Nesse ínterim, eu já não tinha minha vida, não sentia meu coração, não chorava, não sorria, eu só produzia. Meu peito doía todo dia, eu tinha uma vontade de sair correndo pelas ruas e encontrar algo que eu não sabia o que era, eu me sentia uma farsa, parecia que meu nome era angústia e não William.
Foi assim que meu trabalho criou uma fenda na minha vida que eu não sei se conseguirei fechar. Eu até consegui me tornar gerente do mercado, me tornei parceiro de trabalho da Rosane, ela foi pra outra filial numa cidade ao lado e eu assumi a posição dela na empresa. Eu continuo admirando a força dela, e também minha trajetória, mas hoje sinto que tudo isso me trouxe aqui, numa ansiedade que só hoje eu sei o que é, uma angústia que parece não acabar, num acompanhamento estranho de mim mesmo comigo e com outros (psicólogo e psiquiatra). Hoje eu tento me reencontrar, aprender sobre limites pessoais, sobre o verdadeiro significado de sucesso, pra seguir com menos impacto.

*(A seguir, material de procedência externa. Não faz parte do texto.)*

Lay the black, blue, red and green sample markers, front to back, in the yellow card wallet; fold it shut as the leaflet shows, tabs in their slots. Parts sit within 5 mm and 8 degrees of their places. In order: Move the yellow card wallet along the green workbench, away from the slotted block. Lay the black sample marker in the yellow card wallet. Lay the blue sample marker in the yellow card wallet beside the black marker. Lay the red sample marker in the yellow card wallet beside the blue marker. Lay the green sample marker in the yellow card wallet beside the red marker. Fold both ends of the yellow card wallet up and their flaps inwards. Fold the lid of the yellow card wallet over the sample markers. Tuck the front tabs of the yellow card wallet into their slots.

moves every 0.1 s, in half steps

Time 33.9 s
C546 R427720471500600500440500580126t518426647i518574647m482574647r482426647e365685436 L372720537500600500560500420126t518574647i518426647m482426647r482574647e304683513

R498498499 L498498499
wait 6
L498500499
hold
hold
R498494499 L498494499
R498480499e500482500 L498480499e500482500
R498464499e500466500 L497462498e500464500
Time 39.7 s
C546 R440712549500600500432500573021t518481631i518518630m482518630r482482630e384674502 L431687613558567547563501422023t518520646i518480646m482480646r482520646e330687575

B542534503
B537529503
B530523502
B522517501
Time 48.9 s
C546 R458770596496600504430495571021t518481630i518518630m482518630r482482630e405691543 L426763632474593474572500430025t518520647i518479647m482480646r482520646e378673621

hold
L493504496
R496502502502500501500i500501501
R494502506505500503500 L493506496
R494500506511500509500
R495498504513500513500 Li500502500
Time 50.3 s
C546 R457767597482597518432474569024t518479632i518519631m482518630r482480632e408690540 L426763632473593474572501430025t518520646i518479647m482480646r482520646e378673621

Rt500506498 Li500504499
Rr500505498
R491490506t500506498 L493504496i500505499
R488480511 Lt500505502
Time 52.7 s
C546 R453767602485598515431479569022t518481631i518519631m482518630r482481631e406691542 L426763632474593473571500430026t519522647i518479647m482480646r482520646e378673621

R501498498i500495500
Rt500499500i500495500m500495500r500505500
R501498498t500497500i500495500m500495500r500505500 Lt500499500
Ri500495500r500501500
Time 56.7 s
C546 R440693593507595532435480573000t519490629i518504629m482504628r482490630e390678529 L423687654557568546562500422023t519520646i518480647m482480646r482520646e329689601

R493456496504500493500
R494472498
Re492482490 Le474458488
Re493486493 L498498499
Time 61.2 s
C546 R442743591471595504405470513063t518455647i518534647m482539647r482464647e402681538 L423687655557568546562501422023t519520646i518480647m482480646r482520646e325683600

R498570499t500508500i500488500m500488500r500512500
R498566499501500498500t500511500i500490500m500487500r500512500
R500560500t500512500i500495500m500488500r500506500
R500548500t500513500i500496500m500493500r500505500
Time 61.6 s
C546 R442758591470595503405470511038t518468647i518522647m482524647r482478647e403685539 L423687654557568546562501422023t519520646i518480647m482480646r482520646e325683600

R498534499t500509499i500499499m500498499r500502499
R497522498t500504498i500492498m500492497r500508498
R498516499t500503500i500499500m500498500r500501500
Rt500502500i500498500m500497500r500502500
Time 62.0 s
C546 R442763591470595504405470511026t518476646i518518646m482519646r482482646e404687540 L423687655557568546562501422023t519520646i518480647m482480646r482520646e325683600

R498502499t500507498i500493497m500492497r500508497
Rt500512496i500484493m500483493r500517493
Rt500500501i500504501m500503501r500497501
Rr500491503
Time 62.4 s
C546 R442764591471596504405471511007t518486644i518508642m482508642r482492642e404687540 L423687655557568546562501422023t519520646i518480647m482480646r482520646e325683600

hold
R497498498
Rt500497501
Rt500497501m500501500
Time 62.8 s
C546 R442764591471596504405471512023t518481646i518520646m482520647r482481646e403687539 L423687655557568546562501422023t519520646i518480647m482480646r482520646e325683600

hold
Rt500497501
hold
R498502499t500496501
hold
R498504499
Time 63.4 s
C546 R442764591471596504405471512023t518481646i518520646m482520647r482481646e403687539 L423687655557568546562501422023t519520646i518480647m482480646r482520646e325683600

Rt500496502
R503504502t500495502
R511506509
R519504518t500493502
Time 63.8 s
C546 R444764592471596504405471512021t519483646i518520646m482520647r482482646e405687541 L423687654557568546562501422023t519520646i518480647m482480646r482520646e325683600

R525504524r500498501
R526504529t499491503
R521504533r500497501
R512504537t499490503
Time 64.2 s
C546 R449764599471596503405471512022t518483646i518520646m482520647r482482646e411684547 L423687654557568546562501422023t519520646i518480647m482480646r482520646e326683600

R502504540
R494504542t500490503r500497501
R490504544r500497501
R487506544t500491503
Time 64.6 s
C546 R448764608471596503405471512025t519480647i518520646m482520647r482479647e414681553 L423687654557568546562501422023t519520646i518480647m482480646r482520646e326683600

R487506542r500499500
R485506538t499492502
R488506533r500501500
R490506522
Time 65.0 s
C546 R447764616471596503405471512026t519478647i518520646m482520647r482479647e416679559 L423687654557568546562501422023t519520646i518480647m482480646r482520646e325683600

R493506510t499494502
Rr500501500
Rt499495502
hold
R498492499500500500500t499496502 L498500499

A ansiedade deixou de ser um sintoma e hoje parece ser uma sombra maldita que me acompanha. Ela aperta meu coração, me angustia, me entristece, faz eu me sentir inferior ao que realmente eu sou e isso é uma tormenta.
Aos poucos eu tenho conseguido entender porque ela se instalou, os momentos em que minha mente estava tentando me avisar alguma coisa e eu ignorava. Essa maldita ansiedade se enfiou dentro de mim com a minha permissão, mesmo que inconsciente e hoje eu vivo reorganizando minha vida, colocando cada coisa em seu devido lugar, entendendo a importância do trabalho, do estudo, do lazer e faço esse exercício através da terapia.
Nenhum de nossos contos retrata o caso de algum paciente atendido por nós. Trata-se de uma ilustração da vida cotidiana, de histórias que motivam pessoas a procurarem terapia/psicoterapia.